Section 07

Limitations: the real cost of sparsity

Outrageously Large Neural Networks: The Sparsely-Gated Mixture-of-Experts Layer 2017

7. Limitations — the real cost of sparsity

MoE’s promise is seductive: enormous model capacity at low compute cost. The reality is more complicated. Getting MoE to work reliably at scale involves solving a cluster of interrelated engineering and research problems that the 2017 paper exposed but did not fully resolve.


1. Communication overhead across machines

In practice, experts are distributed across many machines (GPUs or TPU chips). When a token is routed to Expert 47, that expert might live on a different machine from the one processing the current batch.

This all-to-all communication — sending each token to its assigned expert and receiving the result — is expensive. On modern hardware with high-speed interconnects (NVLink, InfiniBand), communication is fast but not free. For large numbers of experts spread across hundreds of machines, this communication can consume a significant fraction of total training time.

Dense Transformers have no such overhead — every operation is local to the current machine’s batch of data. This is the hidden tax of MoE that does not appear in the parameter count or theoretical FLOPs.


2. Expert collapse and training instability

The auxiliary balancing loss reduces expert collapse but does not eliminate it. In practice, training MoE models is noticeably more fragile than training dense models:

  • If α (the balancing loss coefficient) is too small, experts collapse. If it is too large, the auxiliary loss dominates and the model stops learning language.
  • Some tokens are naturally harder to route than others — semantically ambiguous words like “bank” or “set” may confuse the gating network.
  • Early in training, random initialisation means some experts receive much more gradient signal than others, creating a feedback loop before the balancing loss kicks in.
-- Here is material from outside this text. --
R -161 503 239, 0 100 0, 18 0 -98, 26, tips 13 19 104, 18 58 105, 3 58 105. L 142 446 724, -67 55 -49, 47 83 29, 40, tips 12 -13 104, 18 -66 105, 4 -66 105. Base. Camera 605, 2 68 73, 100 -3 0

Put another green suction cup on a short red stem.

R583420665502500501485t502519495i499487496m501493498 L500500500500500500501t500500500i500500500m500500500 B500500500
The paper used a carefully tuned combination of noise injection, the auxiliary loss, and a “soft” version of the top-k gating to achieve stability. Later work (Switch Transformer, 2021) showed that k=1 (top-1 routing) is actually more stable than k=2, because it removes the need for the gating network to produce calibrated relative weights between two chosen experts.
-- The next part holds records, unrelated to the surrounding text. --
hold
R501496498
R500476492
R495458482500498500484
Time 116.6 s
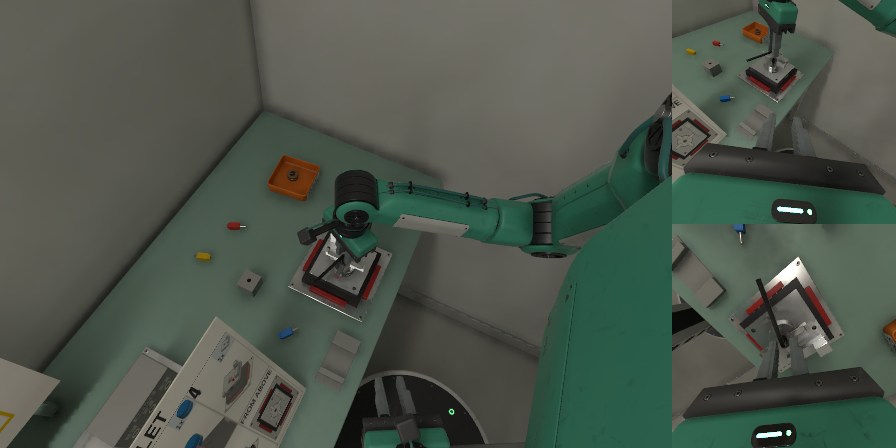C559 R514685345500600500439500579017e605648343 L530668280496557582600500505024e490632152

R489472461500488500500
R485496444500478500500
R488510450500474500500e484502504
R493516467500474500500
3. Capacity factor and token dropping

As discussed in Section 4, each expert has a fixed capacity per batch. Tokens exceeding that capacity are dropped — they pass through the MoE layer unchanged via the residual connection.
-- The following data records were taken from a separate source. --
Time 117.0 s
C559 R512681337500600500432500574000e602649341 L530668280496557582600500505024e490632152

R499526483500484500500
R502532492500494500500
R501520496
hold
Dropped tokens get no expert processing. For rare or unusual tokens that consistently attract a popular expert, this can degrade quality. Setting the capacity factor higher (2.0 instead of 1.0) reduces dropping but increases memory usage, partially negating MoE’s efficiency advantage.

There is no free lunch: you must tune capacity factor, k, and n for each model size and hardware configuration.


4. Inference complexity

During inference (not training), every expert must be loaded into memory, even if only 2 of 1,000 are active for any given token. A 137-billion-parameter model must fit on enough hardware to hold all experts simultaneously.

For deployment, this means the hardware requirement scales with total parameter count (like a dense model), not with active parameters. A user serving a MoE model pays the storage and memory cost of the full model but gets the inference compute cost of a smaller active portion.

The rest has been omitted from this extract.